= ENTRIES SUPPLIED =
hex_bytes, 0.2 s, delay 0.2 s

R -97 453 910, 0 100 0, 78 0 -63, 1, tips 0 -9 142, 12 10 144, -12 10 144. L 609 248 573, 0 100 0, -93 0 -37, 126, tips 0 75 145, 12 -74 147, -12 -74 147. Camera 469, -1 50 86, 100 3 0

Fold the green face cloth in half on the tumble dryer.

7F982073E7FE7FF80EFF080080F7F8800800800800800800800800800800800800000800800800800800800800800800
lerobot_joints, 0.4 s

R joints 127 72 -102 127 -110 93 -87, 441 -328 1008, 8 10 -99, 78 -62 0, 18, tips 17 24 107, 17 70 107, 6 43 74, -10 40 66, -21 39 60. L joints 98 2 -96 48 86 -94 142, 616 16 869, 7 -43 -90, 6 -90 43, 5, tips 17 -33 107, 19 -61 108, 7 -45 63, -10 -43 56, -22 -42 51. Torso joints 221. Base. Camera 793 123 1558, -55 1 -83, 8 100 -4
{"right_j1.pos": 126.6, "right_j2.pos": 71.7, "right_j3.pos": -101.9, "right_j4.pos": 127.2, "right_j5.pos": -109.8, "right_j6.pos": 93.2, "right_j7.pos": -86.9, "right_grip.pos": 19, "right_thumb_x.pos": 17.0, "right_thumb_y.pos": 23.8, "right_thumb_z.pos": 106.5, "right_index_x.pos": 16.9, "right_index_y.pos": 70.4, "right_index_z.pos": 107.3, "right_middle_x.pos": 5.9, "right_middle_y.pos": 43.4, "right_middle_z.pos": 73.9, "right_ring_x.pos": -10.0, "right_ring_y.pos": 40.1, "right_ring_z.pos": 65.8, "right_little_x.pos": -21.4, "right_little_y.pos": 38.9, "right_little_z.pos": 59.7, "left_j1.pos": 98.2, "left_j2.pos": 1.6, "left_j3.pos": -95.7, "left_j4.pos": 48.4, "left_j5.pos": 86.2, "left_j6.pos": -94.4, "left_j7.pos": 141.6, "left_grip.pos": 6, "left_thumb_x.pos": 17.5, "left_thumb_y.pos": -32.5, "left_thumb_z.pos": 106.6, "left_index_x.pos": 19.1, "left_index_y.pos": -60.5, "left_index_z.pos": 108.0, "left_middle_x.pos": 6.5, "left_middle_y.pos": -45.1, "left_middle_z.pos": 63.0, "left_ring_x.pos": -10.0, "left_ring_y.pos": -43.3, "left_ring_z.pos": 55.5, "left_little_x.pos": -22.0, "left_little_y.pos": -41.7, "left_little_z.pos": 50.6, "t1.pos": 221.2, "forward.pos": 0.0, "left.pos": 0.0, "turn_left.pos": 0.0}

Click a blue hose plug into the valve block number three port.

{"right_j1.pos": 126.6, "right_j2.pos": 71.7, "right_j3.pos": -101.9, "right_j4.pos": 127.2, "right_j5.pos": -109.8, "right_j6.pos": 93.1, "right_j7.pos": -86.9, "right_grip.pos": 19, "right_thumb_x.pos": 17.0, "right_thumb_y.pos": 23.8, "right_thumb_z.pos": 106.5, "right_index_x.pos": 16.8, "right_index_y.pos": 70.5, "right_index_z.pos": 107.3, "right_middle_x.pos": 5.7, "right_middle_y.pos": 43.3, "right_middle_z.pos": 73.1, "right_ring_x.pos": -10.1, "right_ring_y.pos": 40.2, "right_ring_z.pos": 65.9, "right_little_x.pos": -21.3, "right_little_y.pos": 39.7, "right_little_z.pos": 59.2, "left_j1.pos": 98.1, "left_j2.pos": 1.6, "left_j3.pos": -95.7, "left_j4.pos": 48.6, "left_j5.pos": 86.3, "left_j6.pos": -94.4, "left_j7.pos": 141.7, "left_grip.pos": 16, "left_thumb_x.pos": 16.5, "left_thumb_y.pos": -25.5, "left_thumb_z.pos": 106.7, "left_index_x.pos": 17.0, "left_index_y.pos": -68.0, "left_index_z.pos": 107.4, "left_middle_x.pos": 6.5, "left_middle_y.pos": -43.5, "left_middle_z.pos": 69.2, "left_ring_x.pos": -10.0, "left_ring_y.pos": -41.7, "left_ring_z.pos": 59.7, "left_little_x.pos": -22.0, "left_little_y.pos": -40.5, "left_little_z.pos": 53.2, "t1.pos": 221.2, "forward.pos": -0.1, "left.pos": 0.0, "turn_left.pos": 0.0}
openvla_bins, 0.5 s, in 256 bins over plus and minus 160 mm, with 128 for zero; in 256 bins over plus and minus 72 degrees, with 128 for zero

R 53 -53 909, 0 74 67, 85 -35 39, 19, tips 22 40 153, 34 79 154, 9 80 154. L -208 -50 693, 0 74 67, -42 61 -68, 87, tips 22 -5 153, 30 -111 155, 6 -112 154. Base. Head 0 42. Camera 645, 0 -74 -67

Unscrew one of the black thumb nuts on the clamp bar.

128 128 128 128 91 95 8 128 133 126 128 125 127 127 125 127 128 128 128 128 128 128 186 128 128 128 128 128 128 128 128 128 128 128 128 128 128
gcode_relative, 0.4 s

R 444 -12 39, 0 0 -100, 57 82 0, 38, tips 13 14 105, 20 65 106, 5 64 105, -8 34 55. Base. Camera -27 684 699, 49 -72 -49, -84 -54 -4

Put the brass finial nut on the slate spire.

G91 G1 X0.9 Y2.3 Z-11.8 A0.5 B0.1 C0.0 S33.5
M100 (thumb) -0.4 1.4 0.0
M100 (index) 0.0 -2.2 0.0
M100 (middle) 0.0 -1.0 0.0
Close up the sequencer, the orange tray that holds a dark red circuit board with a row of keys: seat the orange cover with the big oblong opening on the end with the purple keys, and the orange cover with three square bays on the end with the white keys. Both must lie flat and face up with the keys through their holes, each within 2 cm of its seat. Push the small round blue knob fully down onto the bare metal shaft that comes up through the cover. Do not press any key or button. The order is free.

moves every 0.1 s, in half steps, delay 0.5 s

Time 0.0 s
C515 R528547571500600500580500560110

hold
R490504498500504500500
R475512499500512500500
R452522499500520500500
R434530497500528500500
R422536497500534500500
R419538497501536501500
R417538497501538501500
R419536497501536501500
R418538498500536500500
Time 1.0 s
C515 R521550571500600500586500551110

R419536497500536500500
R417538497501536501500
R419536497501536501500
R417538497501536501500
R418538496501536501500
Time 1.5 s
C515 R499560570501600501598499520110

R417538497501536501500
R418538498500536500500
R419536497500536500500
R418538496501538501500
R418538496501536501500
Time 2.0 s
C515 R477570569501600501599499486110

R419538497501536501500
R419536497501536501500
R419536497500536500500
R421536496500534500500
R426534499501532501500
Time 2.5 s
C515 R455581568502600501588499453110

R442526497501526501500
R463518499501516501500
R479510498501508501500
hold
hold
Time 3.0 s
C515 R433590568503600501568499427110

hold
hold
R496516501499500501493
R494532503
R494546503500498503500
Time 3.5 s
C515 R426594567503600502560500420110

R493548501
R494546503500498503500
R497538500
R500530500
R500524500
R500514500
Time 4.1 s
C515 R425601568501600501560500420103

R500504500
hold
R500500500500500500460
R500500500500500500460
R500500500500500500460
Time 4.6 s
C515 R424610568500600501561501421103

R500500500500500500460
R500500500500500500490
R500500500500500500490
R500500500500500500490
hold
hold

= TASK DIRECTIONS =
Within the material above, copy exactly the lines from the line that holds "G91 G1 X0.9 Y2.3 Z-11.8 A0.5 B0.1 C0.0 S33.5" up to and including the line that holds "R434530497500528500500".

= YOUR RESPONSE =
G91 G1 X0.9 Y2.3 Z-11.8 A0.5 B0.1 C0.0 S33.5
M100 (thumb) -0.4 1.4 0.0
M100 (index) 0.0 -2.2 0.0
M100 (middle) 0.0 -1.0 0.0
Close up the sequencer, the orange tray that holds a dark red circuit board with a row of keys: seat the orange cover with the big oblong opening on the end with the purple keys, and the orange cover with three square bays on the end with the white keys. Both must lie flat and face up with the keys through their holes, each within 2 cm of its seat. Push the small round blue knob fully down onto the bare metal shaft that comes up through the cover. Do not press any key or button. The order is free.

moves every 0.1 s, in half steps, delay 0.5 s

Time 0.0 s
C515 R528547571500600500580500560110

hold
R490504498500504500500
R475512499500512500500
R452522499500520500500
R434530497500528500500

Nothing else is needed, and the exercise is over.